Outros 157 municípios são apontados como estando em situação de risco. No relatório, a União faz comparação com números coletados em 2010 e 2013. No caso do Estado do Rio, segundo a Secretaria estadual de Saúde, o número de notificações cresceu este ano (217.885) em relação a 2010 (26.800). O total de mortes, que em 2010 foi de 41, este ano já chega a 57. Os casos graves da doença caíram: de 2.437 (2010) para 1.207 (2013).
SÃO 26 CIDADES EM ESTADO DE ALERTA
Para Migowski, esses dados — o aumento das notificações — são sinais positivos. — Um aumento no número de notificações pode significar que melhorou o atendimento à população, com mais clínicas de saúde, Unidades de Pronto Atendimento (UPAs) e polos de atendimento a pacientes com dengue. As pessoas tiveram atendimento e, com isso, o número de mortes sofreu uma queda (percentualmente, em relação ao total de casos) — acrescenta ele.
O infectologista, no entanto, diz que ainda é preciso melhorar a prevenção, com ações que sejam contínuas. E também a conscientização das pessoas de que o mosquito é doméstico e, por isso, preciso combatê-lo em casa. — Esse mosquito não está na mata. Está dentro de casa. Devemos levar em consideração que o índice de infestação demonstra que o mosquito deve ter colocado muitos ovos nessas áreas, que, em breve, poderão ser atingidas pela chuva — lembra o especialista.

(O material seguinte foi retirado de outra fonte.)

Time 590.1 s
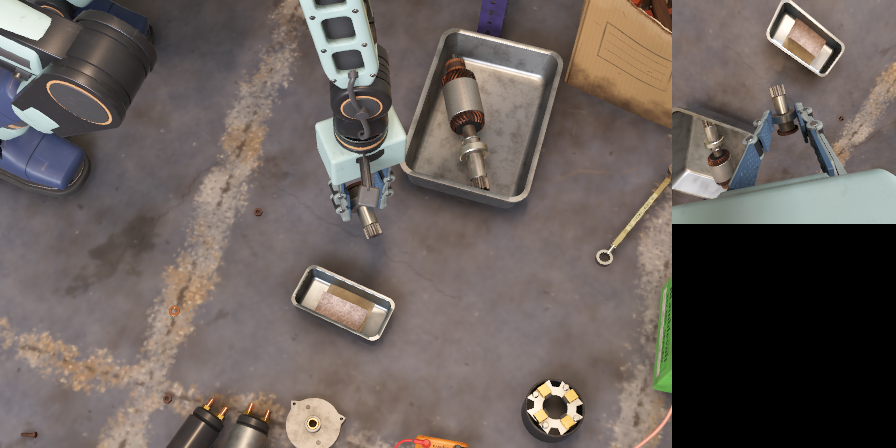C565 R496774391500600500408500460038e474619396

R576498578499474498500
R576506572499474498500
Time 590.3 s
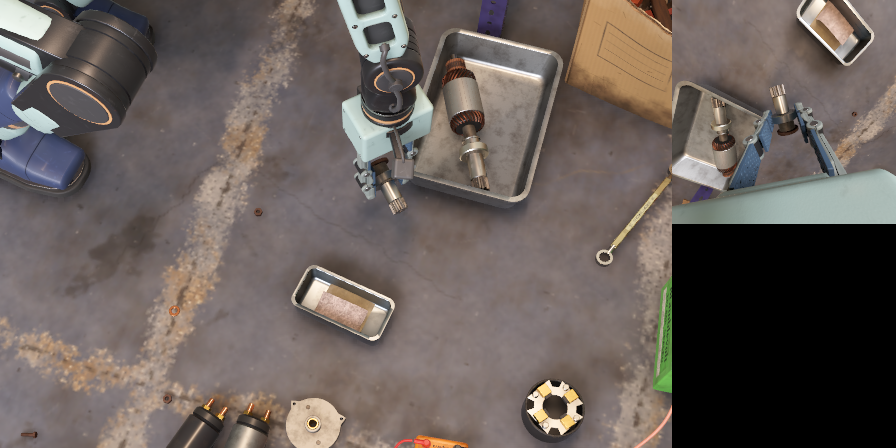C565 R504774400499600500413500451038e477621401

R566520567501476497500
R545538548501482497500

Os focos, de acordo com o levantamento da Secretaria estadual de Saúde, foram encontrados em bairros de 11 municípios. Além desse grupo de risco, o trabalho revela também que outras 26 cidades estão, neste momento, em estágio de alerta (com índice de infestação entre 1% e 3,9%). Dentro desse grupo, as maiores taxas foram registradas em Santo Antônio de Pádua (com 2,6% de infestação), Itaboraí (2,4%), Japeri (2,3%) e Itaguaí (2,1%).
Cerca de 70% das cidades do Rio, no entanto, têm infestação pelo Aedes aegypti abaixo de 1% — índice considerado satisfatório pelo Ministério da Saúde. Barris, pratos de plantas, garrafas e latas estão entre os criadouros mais comuns, presentes em mais de 60% dos imóveis infestados, como mostra o levantamento da secretaria. No estado, uma das ações de combate ao mosquito da dengue é o uso de carros fumacê, intensificado durante o verão.

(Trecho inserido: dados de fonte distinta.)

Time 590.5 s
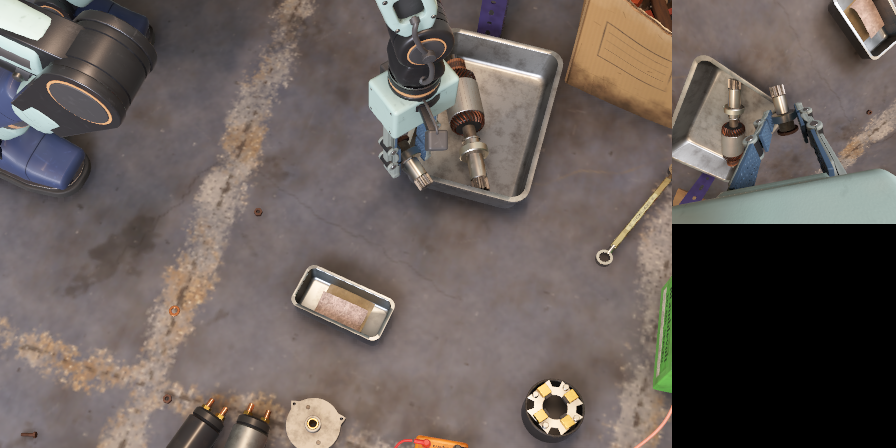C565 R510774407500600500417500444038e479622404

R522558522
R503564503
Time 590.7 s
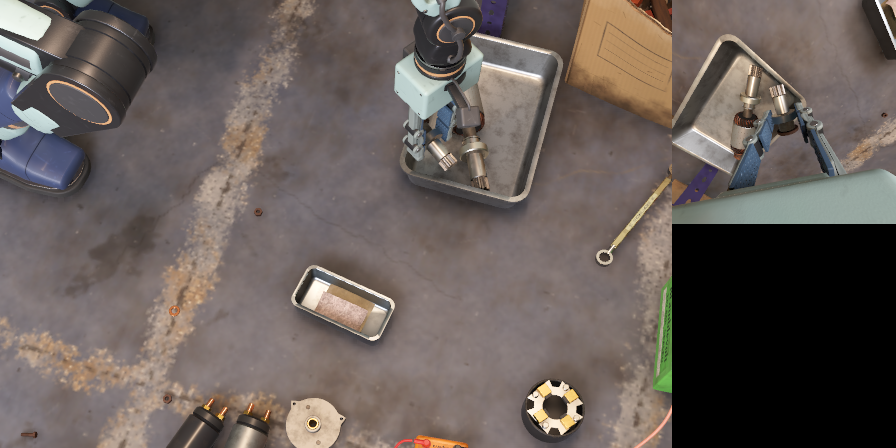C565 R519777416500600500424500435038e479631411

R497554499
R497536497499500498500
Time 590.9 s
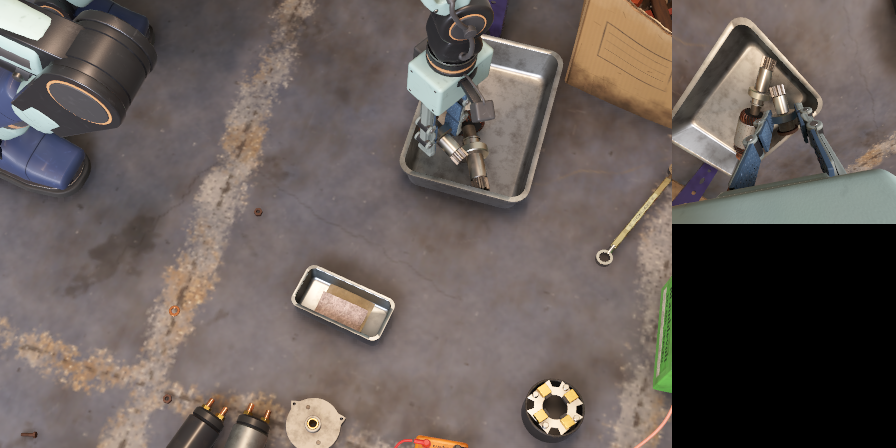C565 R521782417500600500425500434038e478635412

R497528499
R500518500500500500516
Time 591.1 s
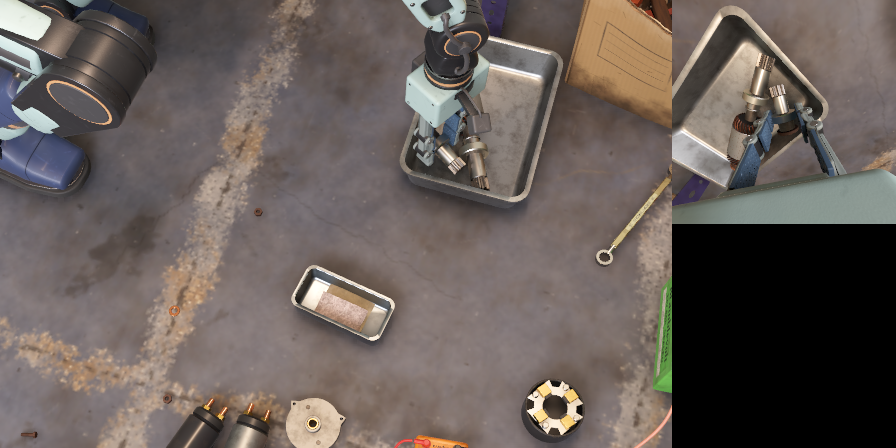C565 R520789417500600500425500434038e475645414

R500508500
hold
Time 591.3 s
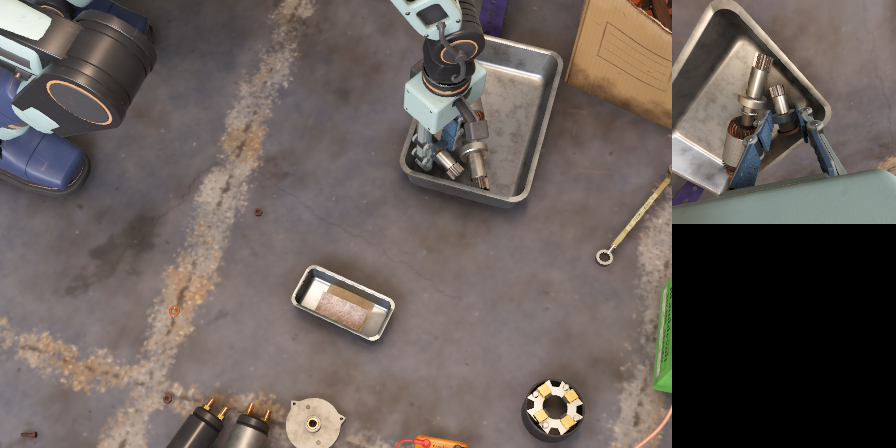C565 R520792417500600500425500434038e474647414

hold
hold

Moradora de um apartamento com terraço na Tijuca, a dona de casa Maria José Marques se considera uma pessoa de sorte: nunca contraiu dengue, apesar de o bairro já ter registrado no passado centenas de casos da doença. Mas ela não atribui isso, na verdade, apenas à sorte. A moradora afirma que jamais esquece os cuidados básicos para evitar a existência de ovos do Aedes aegypti em seu imóvel. — Acho que todos devem fazer a sua parte nessa luta.
Não deixo acumular água nos pratos dos vasos de plantas, nem deixo água empoçada em ralos ou outros recipientes — ensina a moradora da Tijuca. Apesar de os dados do governo do estado revelarem que 11 cidades estão em situação de risco, para o superintendente de Vigilância Epidemiológica e Ambiental da própria secretaria, Alexandre Chieppe, os números não são motivo de alarme ainda: — Os dados do LIRAa são apenas mais um componente para apontar maior ou menor risco de transmissão da dengue.
Temos que considerar outras variáveis, como, por exemplo, tipos de vírus circulantes na localidade e padrão de imunidade da população. Só índices de infestação não são capazes de dizer se vai acontecer uma alta transmissão ou não — afirma ele, destacando que o LIRAa é importante para alertar a população que é preciso intensificar as ações de controle da dengue, principalmente nas áreas com altos índices de infestação.